Using this book as a jumping off point, Fletcher and Klepp encourage readers to recreate, tinker with and combine the step-by-step instructions to conduct their own wardrobe audits. You don’t need to read this book cover-to-cover; instead, pick and choose the methods that resonate as you flip through. My personal favorites include, “Method 25: Diary Keeping About Consumption Habits and Practices” by Anna Hedtjarn Wester and Magdalena Petersson McIntyre, and “Method 35: Questioning the Role of Consumption in Contemporary Life by Undertaking to Wear Only the Clothes in a Wardrobe for a Lifetime” by Jonnet Middleton. Since these methods speculate new relationships with our clothing, a new vocabulary is needed to classify them. The book’s “Glossary of New Terms for Wardrobe Research” begins to solve this problem, suggesting terminology like “fashion transect” and “clothing archaeology.” This glossary marks a practical step forward for sustainable practice as the fashion industry wrestles with an ongoing identity crisis about what kind of fashion world it wants to be accountable for.
As you can imagine, Opening Up the Wardrobe is not the kind of book you’ll find on the shelves at your local bookstore. It is for those who rummage around the forgotten corners of Amazon on the lookout for independent, alternative publications on fashion, culture, and sustainability. The audiences best placed to understand and learn from this publication are academics, writers, fashion students, industry influencers ,and educators. It is for those who are already wary of fashion’s problematic relationship with sustainability, who have mastered – and are now bored with – basic repair and reuse guides, and are eager to challenge themselves.
In other words, Opening Up the Wardrobe doesn’t necessarily attempt to burst the academic bubble that often shrouds alternative, cerebral thinking on sustainable fashion in everyday life. Ironically, the book aims to empower change at the garment’s use phase by addressing “readers from all backgrounds” while simultaneously excluding them from doing so. It takes more than access to step-by-step instructions to help build one’s confidence and interest in experimenting with one’s wardrobe against the dictatorship of the mainstream fashion industry. Since the book’s nuanced and technical insights rely on the reader’s awareness of basic sustainability concepts to be fully appreciated, its relevance to a general readership of mass market consumers who, arguably, most need to adjust their use-phase habits, remains unclear.
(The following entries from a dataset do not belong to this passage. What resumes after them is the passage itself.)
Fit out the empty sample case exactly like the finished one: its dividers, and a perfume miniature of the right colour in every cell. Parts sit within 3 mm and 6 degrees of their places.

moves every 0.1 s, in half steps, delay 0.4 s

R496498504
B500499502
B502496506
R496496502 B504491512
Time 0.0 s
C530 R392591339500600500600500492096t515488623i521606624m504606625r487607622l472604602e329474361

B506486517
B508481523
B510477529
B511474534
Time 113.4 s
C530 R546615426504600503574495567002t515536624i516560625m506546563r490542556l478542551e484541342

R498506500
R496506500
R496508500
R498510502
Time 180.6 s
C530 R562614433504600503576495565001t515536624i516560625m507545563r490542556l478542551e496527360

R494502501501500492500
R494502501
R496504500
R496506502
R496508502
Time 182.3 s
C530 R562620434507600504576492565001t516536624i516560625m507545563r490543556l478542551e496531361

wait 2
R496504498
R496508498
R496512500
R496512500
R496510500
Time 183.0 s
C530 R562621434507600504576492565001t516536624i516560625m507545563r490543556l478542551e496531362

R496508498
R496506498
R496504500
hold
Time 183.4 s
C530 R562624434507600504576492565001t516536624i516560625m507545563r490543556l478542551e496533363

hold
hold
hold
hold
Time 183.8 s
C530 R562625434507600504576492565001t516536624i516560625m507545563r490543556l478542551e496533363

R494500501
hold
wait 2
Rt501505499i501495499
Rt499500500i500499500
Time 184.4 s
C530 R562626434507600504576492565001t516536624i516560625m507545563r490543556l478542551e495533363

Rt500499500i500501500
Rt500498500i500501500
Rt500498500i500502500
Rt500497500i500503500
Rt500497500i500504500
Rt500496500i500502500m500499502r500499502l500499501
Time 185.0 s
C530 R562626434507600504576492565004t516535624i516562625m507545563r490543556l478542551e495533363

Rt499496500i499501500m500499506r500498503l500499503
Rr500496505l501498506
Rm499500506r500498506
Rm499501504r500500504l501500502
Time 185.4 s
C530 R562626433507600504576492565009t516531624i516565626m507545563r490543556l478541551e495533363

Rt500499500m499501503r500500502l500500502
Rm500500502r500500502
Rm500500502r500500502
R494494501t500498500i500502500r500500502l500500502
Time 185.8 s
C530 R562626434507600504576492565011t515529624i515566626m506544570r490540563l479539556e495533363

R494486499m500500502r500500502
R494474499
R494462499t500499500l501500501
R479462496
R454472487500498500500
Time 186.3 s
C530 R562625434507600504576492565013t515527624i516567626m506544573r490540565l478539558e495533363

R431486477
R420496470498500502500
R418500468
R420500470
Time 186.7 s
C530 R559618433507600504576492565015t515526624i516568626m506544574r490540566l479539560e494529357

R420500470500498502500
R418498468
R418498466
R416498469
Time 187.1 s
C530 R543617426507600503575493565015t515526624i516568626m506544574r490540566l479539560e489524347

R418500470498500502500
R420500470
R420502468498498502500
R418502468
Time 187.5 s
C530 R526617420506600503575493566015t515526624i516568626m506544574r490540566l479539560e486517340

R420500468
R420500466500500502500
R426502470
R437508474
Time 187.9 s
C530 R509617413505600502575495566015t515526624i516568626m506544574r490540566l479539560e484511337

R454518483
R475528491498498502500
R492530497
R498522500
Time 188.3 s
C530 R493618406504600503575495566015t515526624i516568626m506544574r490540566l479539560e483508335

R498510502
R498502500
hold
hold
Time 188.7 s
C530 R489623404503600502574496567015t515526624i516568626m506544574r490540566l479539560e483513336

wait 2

Occasionally the diagrams, charts, and graphs used to illustrate each method are also vague as information such as exact measurements and duration times appear to be missing. A certain level of confidence is assumed in the reader to comfortably overlook these discrepancies and take charge of how the collection’s contents serves their interests. As someone who regularly reads non-fiction about fashion and sustainability, I also found that the way this book presents its findings, although comprehendable, is a little dispassionate and at times, indulgent. It reads like a science textbook; its repetitive report-like formatting and lack of attention-grabbing visuals simply feels a little dull for a subject as creative as fashion and dress in everyday life. Unfortunately, I can imagine that Opening Up the Wardrobe might give off a sense of exclusivity to potential readers who are willing and able to live more sustainably, but find themselves jaded an industry overwhelmed with greenwashed platitudes, technical research findings and abstract concepts.
The practical tools, new habits and advice that Opening Up the Wardrobe provides are long overdue for fashion-industry insiders. Using this resource, we can make a start at edging beyond the wisdom of make-do-and-mend to test the boundaries of what else our wardrobes might and could be.